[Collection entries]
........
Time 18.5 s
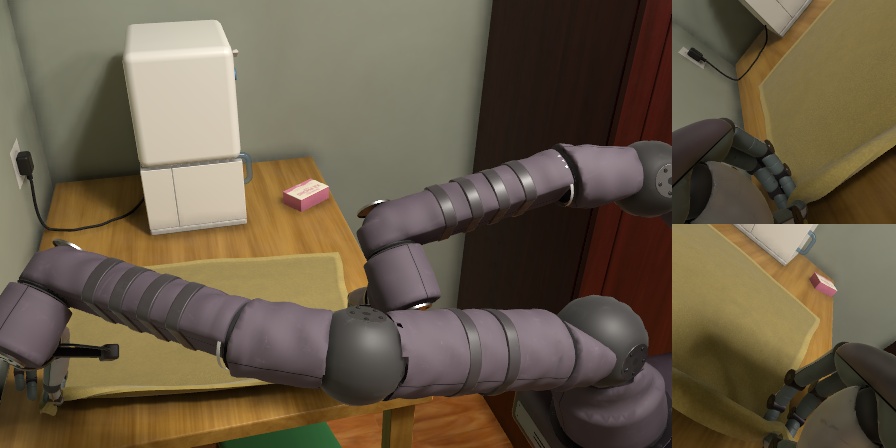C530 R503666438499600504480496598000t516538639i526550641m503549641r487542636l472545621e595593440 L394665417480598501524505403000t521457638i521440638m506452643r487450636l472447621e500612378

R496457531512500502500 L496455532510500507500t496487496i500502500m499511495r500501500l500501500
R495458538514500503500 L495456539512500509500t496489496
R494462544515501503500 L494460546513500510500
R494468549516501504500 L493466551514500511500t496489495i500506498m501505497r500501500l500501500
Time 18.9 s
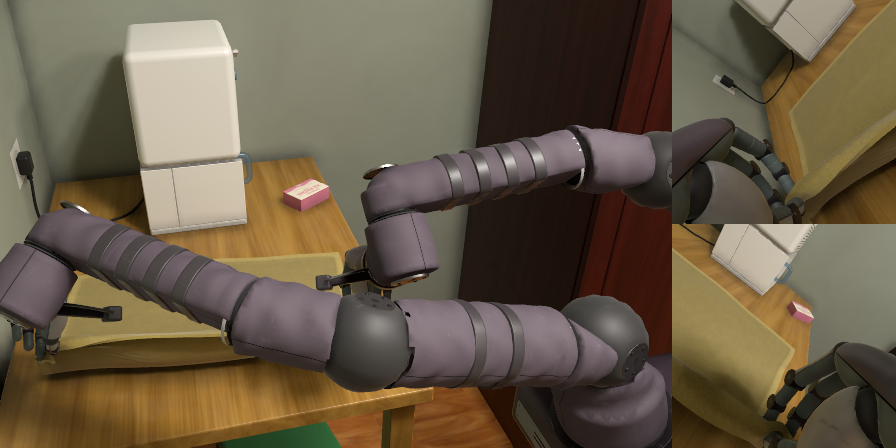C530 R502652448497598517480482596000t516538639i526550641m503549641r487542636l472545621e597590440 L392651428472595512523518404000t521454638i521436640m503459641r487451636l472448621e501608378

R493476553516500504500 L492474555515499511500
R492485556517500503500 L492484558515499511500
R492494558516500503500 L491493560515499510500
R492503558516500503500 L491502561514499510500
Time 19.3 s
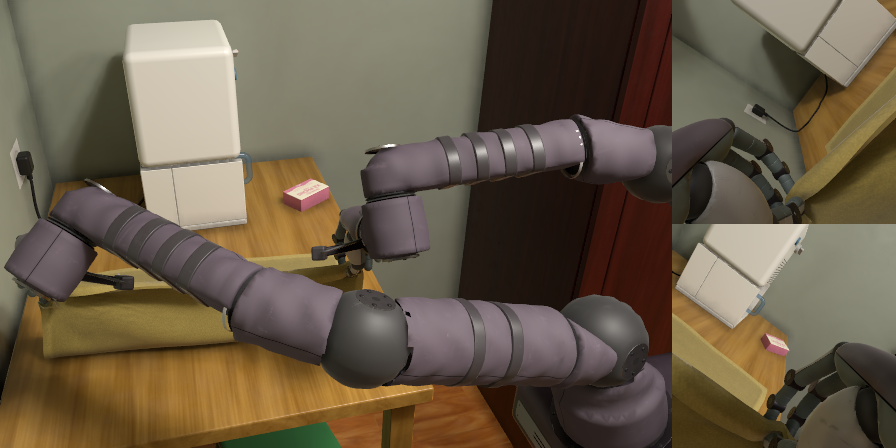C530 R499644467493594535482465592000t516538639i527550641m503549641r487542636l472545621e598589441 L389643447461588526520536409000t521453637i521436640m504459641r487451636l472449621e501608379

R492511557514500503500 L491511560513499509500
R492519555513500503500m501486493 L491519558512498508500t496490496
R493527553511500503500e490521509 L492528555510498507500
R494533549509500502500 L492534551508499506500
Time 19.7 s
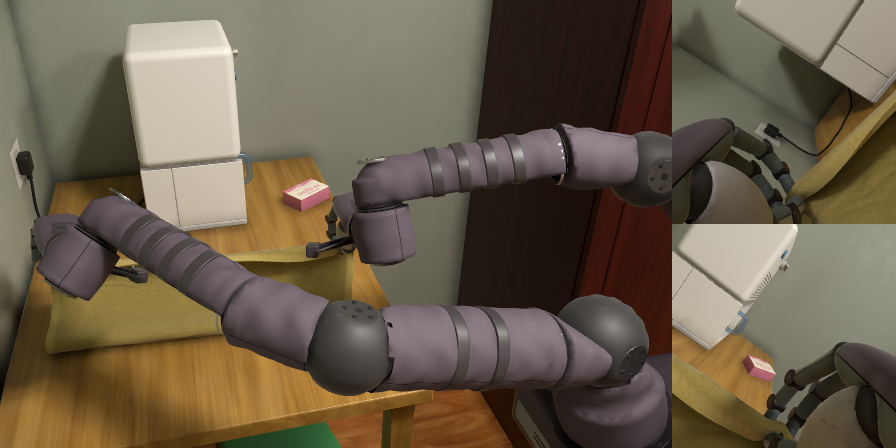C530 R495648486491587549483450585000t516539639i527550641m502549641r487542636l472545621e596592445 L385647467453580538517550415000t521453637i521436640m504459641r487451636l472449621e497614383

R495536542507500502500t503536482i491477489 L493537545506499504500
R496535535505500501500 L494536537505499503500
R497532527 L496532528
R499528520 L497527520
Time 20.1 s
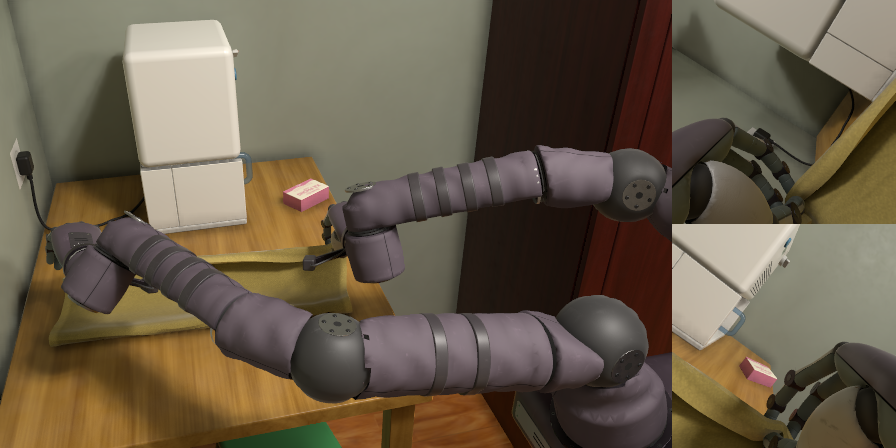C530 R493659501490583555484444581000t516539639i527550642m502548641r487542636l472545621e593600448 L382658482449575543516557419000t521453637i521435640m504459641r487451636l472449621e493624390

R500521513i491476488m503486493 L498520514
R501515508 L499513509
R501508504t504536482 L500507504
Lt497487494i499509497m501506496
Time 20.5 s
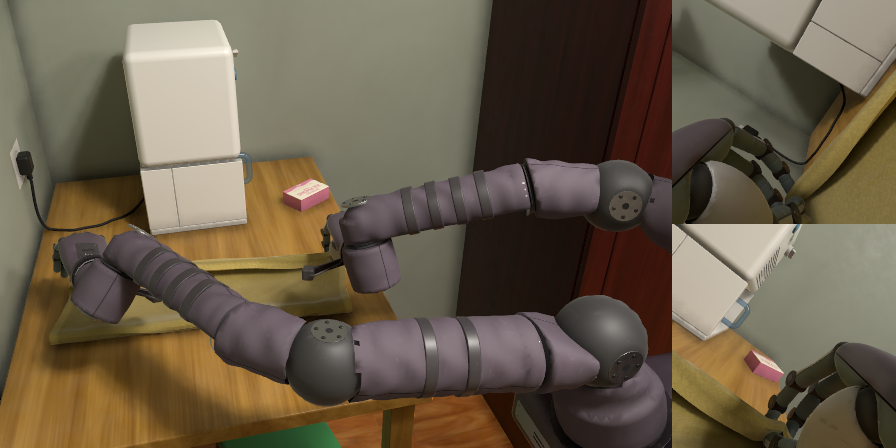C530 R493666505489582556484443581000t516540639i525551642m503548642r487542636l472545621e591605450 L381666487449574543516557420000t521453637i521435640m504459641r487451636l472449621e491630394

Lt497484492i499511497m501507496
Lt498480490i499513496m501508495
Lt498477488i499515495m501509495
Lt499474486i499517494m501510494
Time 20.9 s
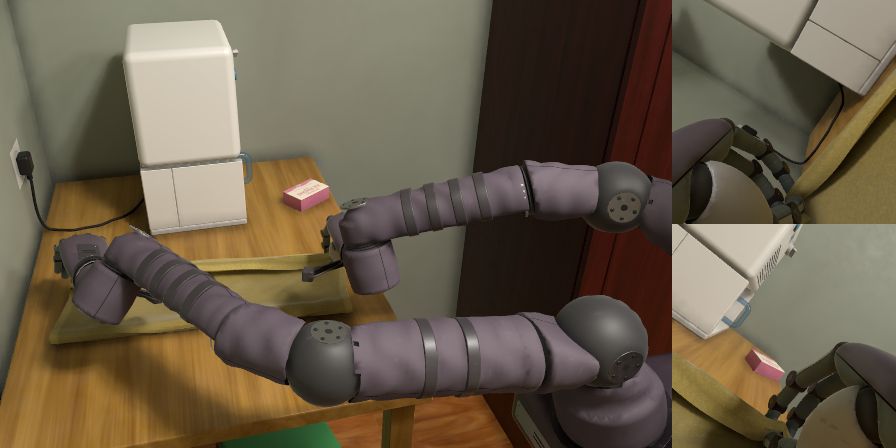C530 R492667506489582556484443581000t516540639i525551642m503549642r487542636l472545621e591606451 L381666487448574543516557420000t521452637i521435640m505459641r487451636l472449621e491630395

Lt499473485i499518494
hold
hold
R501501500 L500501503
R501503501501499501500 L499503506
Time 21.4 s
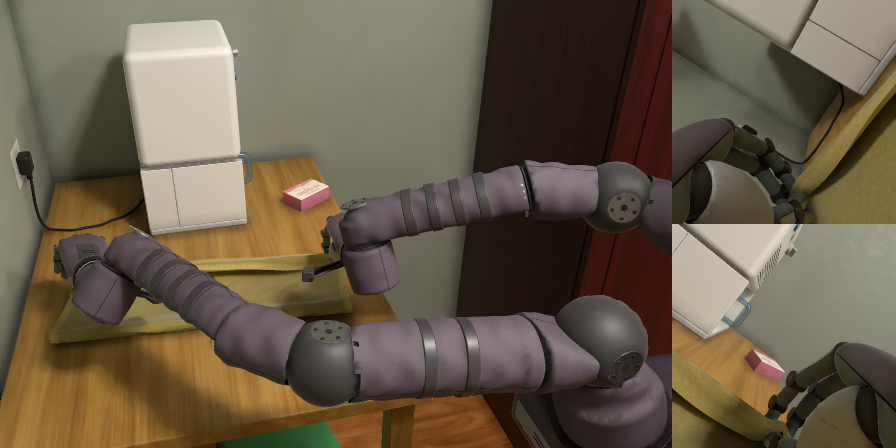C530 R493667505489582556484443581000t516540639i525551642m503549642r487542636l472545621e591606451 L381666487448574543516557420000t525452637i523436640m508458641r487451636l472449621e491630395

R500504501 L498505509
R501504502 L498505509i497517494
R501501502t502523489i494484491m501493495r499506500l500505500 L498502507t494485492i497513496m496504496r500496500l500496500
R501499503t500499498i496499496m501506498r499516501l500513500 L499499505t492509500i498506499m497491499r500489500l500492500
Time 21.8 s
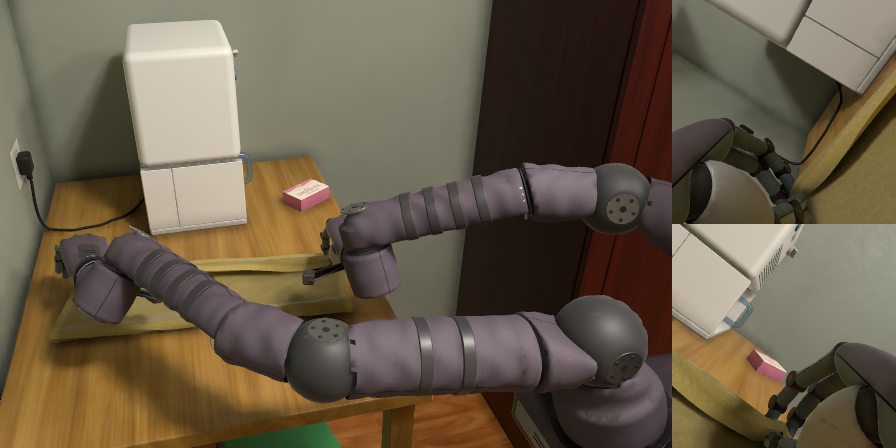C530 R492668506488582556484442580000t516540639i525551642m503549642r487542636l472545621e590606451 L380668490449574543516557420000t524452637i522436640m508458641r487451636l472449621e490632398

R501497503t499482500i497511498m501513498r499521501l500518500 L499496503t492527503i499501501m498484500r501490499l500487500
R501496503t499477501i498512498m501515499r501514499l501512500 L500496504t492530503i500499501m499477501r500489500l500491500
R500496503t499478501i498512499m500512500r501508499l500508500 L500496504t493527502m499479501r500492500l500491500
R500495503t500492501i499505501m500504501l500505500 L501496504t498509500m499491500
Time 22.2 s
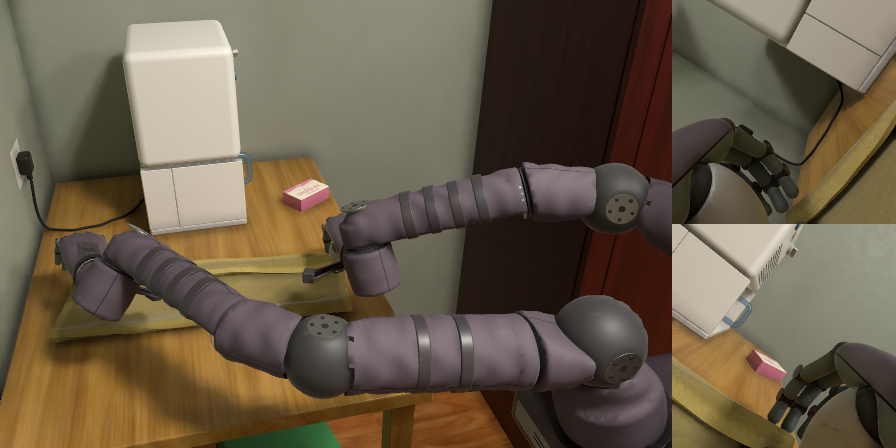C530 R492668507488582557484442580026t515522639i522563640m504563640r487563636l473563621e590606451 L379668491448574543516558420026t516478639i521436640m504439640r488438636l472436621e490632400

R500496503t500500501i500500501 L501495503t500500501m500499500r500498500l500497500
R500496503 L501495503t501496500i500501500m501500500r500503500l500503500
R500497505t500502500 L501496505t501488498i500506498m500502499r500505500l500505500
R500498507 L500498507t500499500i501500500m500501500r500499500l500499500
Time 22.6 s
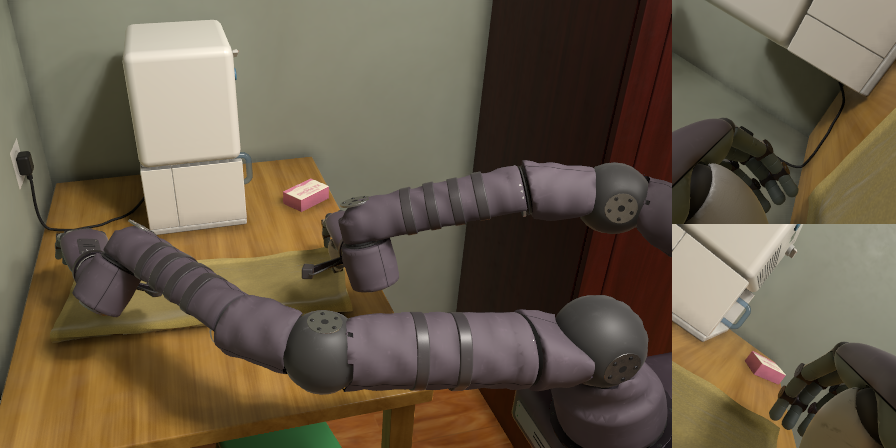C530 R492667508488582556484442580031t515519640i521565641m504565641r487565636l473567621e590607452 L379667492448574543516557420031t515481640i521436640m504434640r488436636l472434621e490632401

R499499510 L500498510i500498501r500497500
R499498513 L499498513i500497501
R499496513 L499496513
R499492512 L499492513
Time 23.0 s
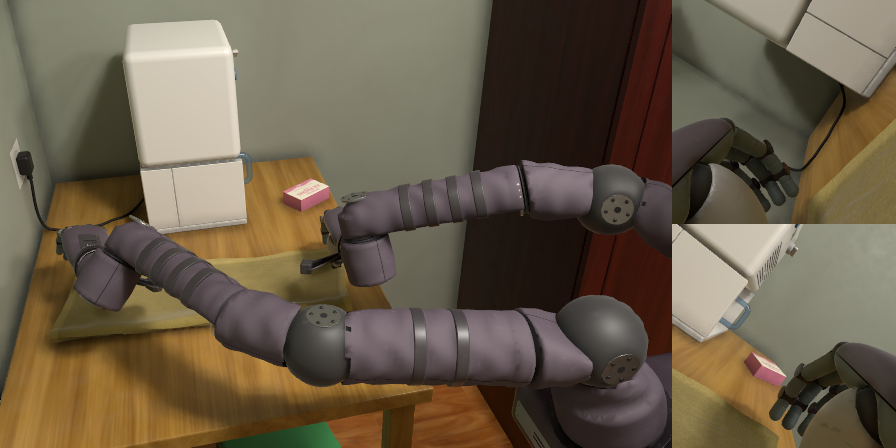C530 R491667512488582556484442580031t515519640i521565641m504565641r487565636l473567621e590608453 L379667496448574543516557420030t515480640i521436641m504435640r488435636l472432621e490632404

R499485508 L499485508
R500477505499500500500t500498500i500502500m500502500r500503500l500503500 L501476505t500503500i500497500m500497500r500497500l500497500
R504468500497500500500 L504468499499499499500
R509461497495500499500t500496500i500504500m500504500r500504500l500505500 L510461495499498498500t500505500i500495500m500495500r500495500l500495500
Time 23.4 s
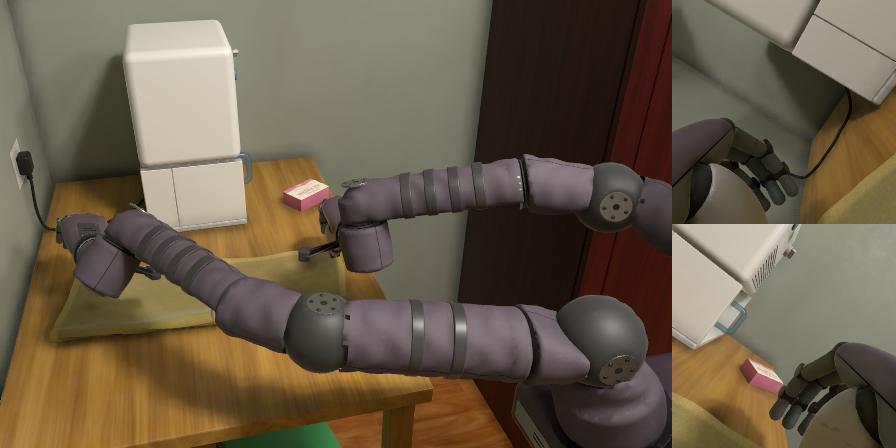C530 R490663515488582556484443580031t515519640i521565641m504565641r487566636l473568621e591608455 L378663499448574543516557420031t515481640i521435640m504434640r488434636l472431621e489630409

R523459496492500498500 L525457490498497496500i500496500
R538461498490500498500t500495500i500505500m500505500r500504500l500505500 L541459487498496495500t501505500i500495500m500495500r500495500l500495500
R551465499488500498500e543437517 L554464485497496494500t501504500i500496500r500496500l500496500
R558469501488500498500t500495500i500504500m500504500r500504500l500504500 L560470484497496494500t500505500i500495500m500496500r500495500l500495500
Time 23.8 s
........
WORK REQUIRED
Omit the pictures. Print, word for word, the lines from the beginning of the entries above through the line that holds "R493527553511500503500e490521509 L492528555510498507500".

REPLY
Time 18.5 s
C530 R503666438499600504480496598000t516538639i526550641m503549641r487542636l472545621e595593440 L394665417480598501524505403000t521457638i521440638m506452643r487450636l472447621e500612378

R496457531512500502500 L496455532510500507500t496487496i500502500m499511495r500501500l500501500
R495458538514500503500 L495456539512500509500t496489496
R494462544515501503500 L494460546513500510500
R494468549516501504500 L493466551514500511500t496489495i500506498m501505497r500501500l500501500
Time 18.9 s
C530 R502652448497598517480482596000t516538639i526550641m503549641r487542636l472545621e597590440 L392651428472595512523518404000t521454638i521436640m503459641r487451636l472448621e501608378

R493476553516500504500 L492474555515499511500
R492485556517500503500 L492484558515499511500
R492494558516500503500 L491493560515499510500
R492503558516500503500 L491502561514499510500
Time 19.3 s
C530 R499644467493594535482465592000t516538639i527550641m503549641r487542636l472545621e598589441 L389643447461588526520536409000t521453637i521436640m504459641r487451636l472449621e501608379

R492511557514500503500 L491511560513499509500
R492519555513500503500m501486493 L491519558512498508500t496490496
R493527553511500503500e490521509 L492528555510498507500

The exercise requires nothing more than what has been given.